Winners of the 2017 Comstock-Gág Read Aloud Books Awards announced
For the thirteenth year, children have chosen the best read aloud picture books in the Minnesota State University Moorhead’s (MSUM) Comstock-Gág Read Aloud Book Awards program.
The 2017 winner of the Wanda Gág Read Aloud Book Award for the preschool to eight year old category is “It Came in the Mail” written and illustrated by Ben Clanton and published by Simon & Schuster Books for Young Readers. This humorous book reminds us that imagination is a powerful thing, especially when a child’s desire for some mail encourages him to think outside the “mail” box. The Wanda Gág Honor books are “The Darkest Dark” written by Chris Hadfield and Kate Fillion and illustrated by Terry and Eric Fan, “The Night Gardener” written and illustrated by Terry and Eric Fan, and “What to Do With a Box” written by Jane Yolen and illustrated by Chris Sheban. The Fan Brothers mark the first time that an illustrator team has won two Wanda Gág Read Aloud Honor awards in the same year.
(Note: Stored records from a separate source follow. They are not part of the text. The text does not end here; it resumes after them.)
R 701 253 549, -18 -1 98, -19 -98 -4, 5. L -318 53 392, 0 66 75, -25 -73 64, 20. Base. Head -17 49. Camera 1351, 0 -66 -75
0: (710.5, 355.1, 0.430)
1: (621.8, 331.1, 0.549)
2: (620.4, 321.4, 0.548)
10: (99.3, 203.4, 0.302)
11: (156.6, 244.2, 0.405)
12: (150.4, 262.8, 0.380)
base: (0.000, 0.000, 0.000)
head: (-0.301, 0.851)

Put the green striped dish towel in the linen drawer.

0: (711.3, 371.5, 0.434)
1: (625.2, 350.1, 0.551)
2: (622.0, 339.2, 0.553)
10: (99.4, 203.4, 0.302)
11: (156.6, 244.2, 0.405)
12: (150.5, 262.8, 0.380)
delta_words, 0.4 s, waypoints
The 2017 winner of the Comstock Read Aloud Book Award for the nine to twelve year old category is “Follow the Moon Home: A Tale of One Idea, Twenty Kids, and a Hundred Sea Turtles” written by Philippe Cousteau and Deborah Hopkinson, illustrated by Meilo So and published by Chronicle Books. This book describes how a group of children in South Carolina work together on a project entitled, “Lights Out for Loggerheads.” The children inspire their whole town to shut off the lights along the beach so that hatching baby turtles head for the sea lit by the moon and not towards the man-made lights on shore. The Comstock Honor Books for 2017 are “Rules of the House” written by Mac Barnett and illustrated by Matt Myers, and “Seven and a Half Tons of Steel” written by Janet Nolan and illustrated by Thomas Gonzalez. This is the second Comstock Read Aloud Book Award for Deborah Hopkinson who won in 2009 for her book, “Abe Lincoln Crosses a Creek.”
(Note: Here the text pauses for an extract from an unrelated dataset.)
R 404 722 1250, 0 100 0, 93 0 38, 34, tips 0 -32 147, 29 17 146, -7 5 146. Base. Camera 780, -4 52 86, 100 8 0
Twenty-two regional teachers and librarians, along with 195 MSUM students read aloud over 200 picture books to almost 23,000 children during the year. The winners and honor books are determined after the Comstock-Gág Read Aloud Book Awards Committee examines feedback from readers, which includes responses from children to each of the books. The purpose of the program is to increase literacy, promote reading aloud to children, and to recognize outstanding authors and illustrators each year. A total of 262,484 children have participated in the Comstock-Gág Read Aloud Book Awards program since its inception. Each year after the award winners are selected, the Livingston Lord Library’s Curriculum Materials Center (CMC) donates a large portion of the picture books to area libraries, schools, and nonprofits. To date, over 8,600 picture books have been donated.
The awards program is administered by the staff of the MSUM Livingston Lord Library’s CMC, which holds a large collection of children’s books and resource materials for in-service teachers. The book awards project is partially funded by the Solomon G. Comstock Memorial Fund of the Minneapolis Foundation and the Wanda Gág Book Award Fund of the MSUM Alumni Foundation.